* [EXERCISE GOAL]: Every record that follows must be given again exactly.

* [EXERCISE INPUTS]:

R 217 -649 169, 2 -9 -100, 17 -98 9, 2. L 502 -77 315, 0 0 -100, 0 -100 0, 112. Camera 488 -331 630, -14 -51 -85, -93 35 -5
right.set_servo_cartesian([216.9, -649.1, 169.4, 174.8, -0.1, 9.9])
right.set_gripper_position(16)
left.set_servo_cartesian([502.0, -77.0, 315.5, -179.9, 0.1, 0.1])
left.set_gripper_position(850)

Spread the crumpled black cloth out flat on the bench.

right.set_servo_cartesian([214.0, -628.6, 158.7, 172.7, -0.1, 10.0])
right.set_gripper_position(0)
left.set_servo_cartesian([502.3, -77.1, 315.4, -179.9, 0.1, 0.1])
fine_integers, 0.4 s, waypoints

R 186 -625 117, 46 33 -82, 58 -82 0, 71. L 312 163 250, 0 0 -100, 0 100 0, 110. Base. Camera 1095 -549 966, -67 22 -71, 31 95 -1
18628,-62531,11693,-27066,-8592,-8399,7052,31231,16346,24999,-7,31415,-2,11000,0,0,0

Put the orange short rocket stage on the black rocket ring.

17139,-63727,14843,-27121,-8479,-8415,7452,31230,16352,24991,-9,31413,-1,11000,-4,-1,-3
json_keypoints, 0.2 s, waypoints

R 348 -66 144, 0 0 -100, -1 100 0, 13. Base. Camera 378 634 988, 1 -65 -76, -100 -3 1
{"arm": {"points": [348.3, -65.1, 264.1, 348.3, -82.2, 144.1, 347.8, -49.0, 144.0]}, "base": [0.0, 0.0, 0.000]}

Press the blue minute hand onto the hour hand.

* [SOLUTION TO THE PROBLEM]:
R 217 -649 169, 2 -9 -100, 17 -98 9, 2. L 502 -77 315, 0 0 -100, 0 -100 0, 112. Camera 488 -331 630, -14 -51 -85, -93 35 -5
right.set_servo_cartesian([216.9, -649.1, 169.4, 174.8, -0.1, 9.9])
right.set_gripper_position(16)
left.set_servo_cartesian([502.0, -77.0, 315.5, -179.9, 0.1, 0.1])
left.set_gripper_position(850)

Spread the crumpled black cloth out flat on the bench.

right.set_servo_cartesian([214.0, -628.6, 158.7, 172.7, -0.1, 10.0])
right.set_gripper_position(0)
left.set_servo_cartesian([502.3, -77.1, 315.4, -179.9, 0.1, 0.1])
fine_integers, 0.4 s, waypoints

R 186 -625 117, 46 33 -82, 58 -82 0, 71. L 312 163 250, 0 0 -100, 0 100 0, 110. Base. Camera 1095 -549 966, -67 22 -71, 31 95 -1
18628,-62531,11693,-27066,-8592,-8399,7052,31231,16346,24999,-7,31415,-2,11000,0,0,0

Put the orange short rocket stage on the black rocket ring.

17139,-63727,14843,-27121,-8479,-8415,7452,31230,16352,24991,-9,31413,-1,11000,-4,-1,-3
json_keypoints, 0.2 s, waypoints

R 348 -66 144, 0 0 -100, -1 100 0, 13. Base. Camera 378 634 988, 1 -65 -76, -100 -3 1
{"arm": {"points": [348.3, -65.1, 264.1, 348.3, -82.2, 144.1, 347.8, -49.0, 144.0]}, "base": [0.0, 0.0, 0.000]}

Press the blue minute hand onto the hour hand.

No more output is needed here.